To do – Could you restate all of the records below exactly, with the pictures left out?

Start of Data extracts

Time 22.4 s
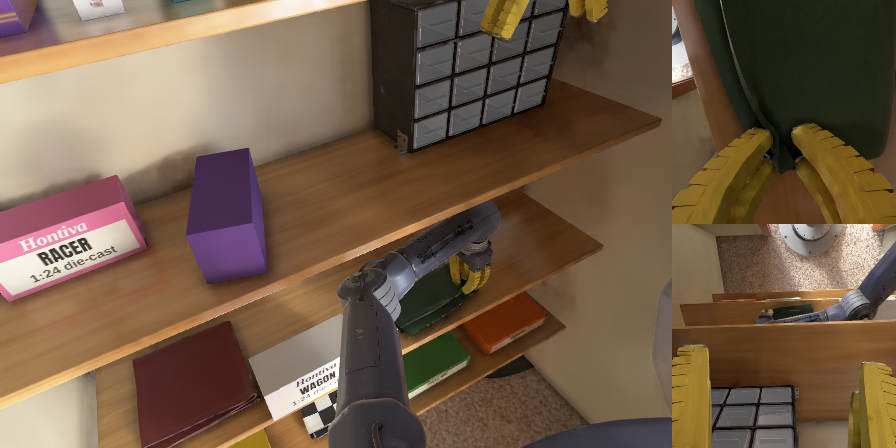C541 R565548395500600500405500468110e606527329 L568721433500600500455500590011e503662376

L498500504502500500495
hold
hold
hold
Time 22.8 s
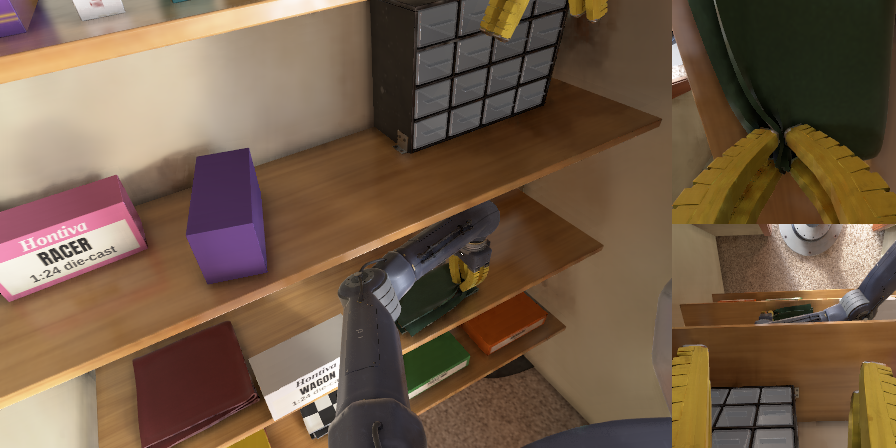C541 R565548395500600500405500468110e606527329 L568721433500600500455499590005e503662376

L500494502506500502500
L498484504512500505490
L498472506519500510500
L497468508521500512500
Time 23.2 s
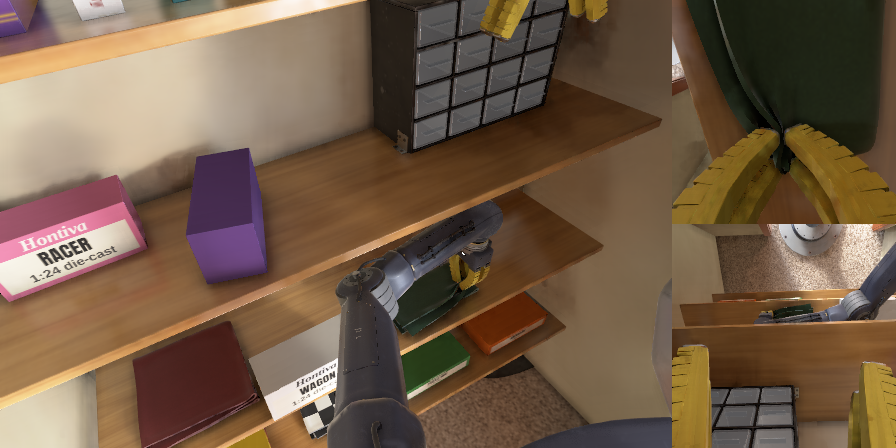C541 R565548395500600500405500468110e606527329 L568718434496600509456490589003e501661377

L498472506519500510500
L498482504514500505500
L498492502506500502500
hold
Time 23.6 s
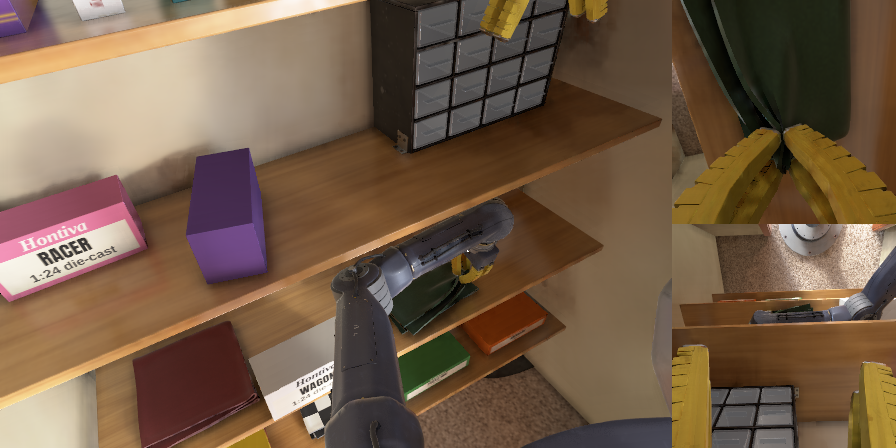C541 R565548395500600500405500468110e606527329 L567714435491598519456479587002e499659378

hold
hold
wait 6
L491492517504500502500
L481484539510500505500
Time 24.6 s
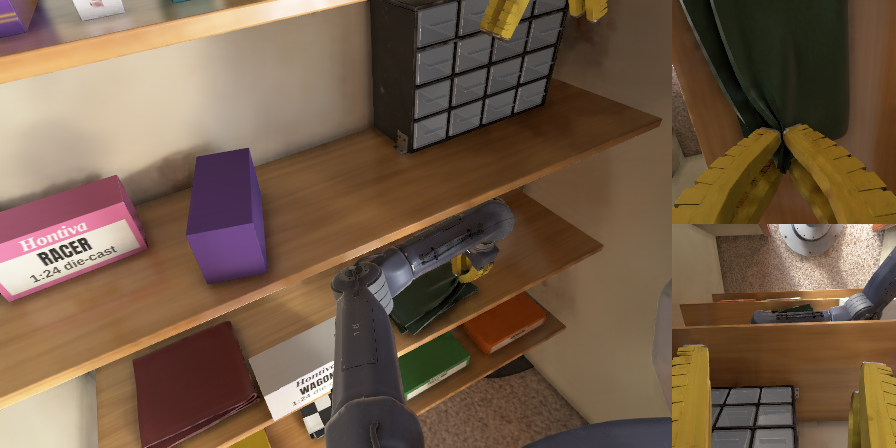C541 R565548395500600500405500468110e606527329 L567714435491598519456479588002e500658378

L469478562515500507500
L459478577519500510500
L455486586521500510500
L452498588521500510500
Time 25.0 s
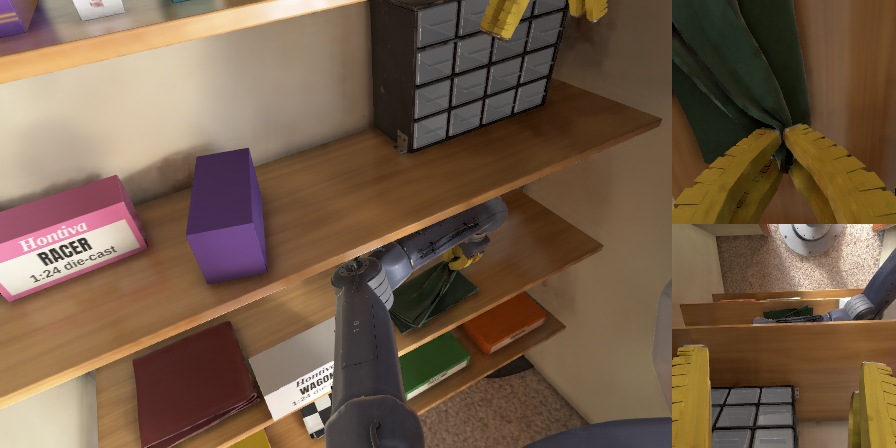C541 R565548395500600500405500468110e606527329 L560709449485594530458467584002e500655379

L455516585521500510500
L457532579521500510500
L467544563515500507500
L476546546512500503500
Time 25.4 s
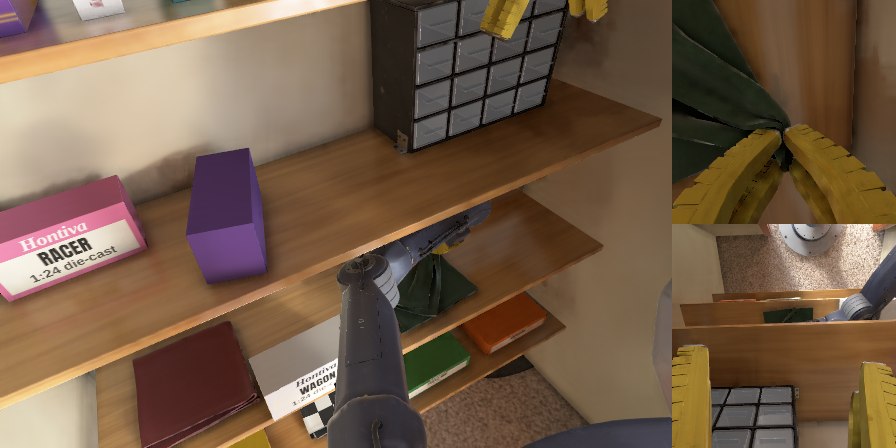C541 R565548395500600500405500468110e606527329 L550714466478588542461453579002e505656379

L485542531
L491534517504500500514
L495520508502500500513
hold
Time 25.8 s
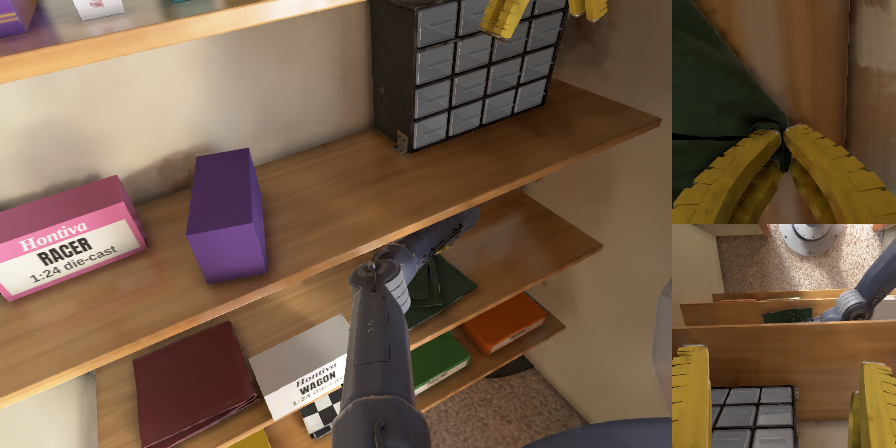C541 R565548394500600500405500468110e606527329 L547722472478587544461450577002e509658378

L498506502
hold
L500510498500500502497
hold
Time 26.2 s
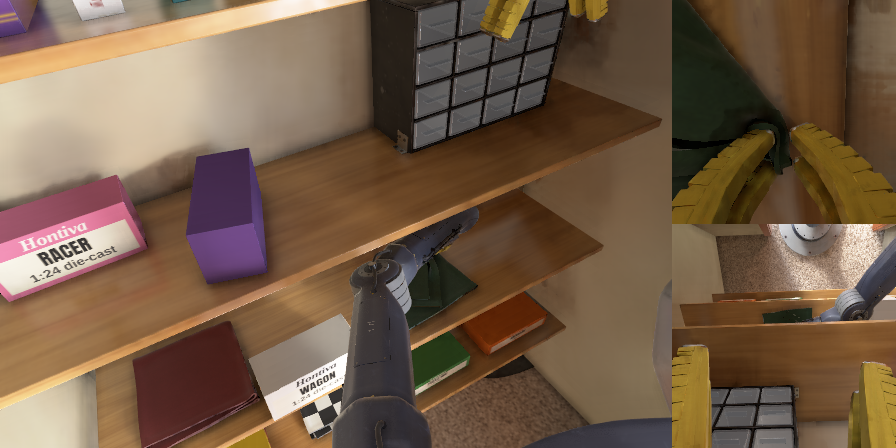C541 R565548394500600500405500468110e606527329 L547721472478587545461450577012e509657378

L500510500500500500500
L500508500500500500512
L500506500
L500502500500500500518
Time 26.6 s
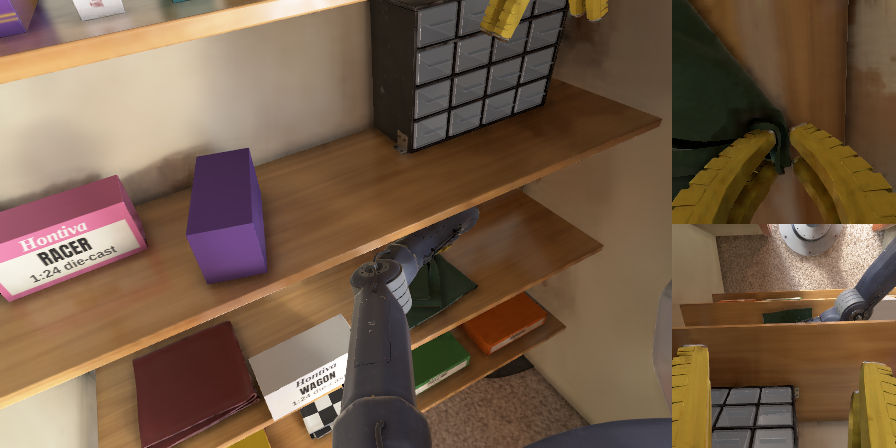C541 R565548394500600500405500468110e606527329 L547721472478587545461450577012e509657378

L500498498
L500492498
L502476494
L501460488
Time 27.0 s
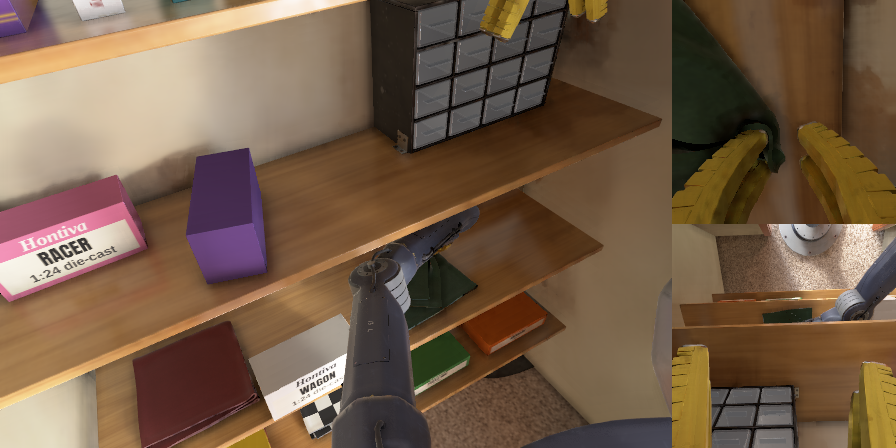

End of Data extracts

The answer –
Time 22.4 s
C541 R565548395500600500405500468110e606527329 L568721433500600500455500590011e503662376

L498500504502500500495
hold
hold
hold
Time 22.8 s
C541 R565548395500600500405500468110e606527329 L568721433500600500455499590005e503662376

L500494502506500502500
L498484504512500505490
L498472506519500510500
L497468508521500512500
Time 23.2 s
C541 R565548395500600500405500468110e606527329 L568718434496600509456490589003e501661377

L498472506519500510500
L498482504514500505500
L498492502506500502500
hold
Time 23.6 s
C541 R565548395500600500405500468110e606527329 L567714435491598519456479587002e499659378

hold
hold
wait 6
L491492517504500502500
L481484539510500505500
Time 24.6 s
C541 R565548395500600500405500468110e606527329 L567714435491598519456479588002e500658378

L469478562515500507500
L459478577519500510500
L455486586521500510500
L452498588521500510500
Time 25.0 s
C541 R565548395500600500405500468110e606527329 L560709449485594530458467584002e500655379

L455516585521500510500
L457532579521500510500
L467544563515500507500
L476546546512500503500
Time 25.4 s
C541 R565548395500600500405500468110e606527329 L550714466478588542461453579002e505656379

L485542531
L491534517504500500514
L495520508502500500513
hold
Time 25.8 s
C541 R565548394500600500405500468110e606527329 L547722472478587544461450577002e509658378

L498506502
hold
L500510498500500502497
hold
Time 26.2 s
C541 R565548394500600500405500468110e606527329 L547721472478587545461450577012e509657378

L500510500500500500500
L500508500500500500512
L500506500
L500502500500500500518
Time 26.6 s
C541 R565548394500600500405500468110e606527329 L547721472478587545461450577012e509657378

L500498498
L500492498
L502476494
L501460488
Time 27.0 s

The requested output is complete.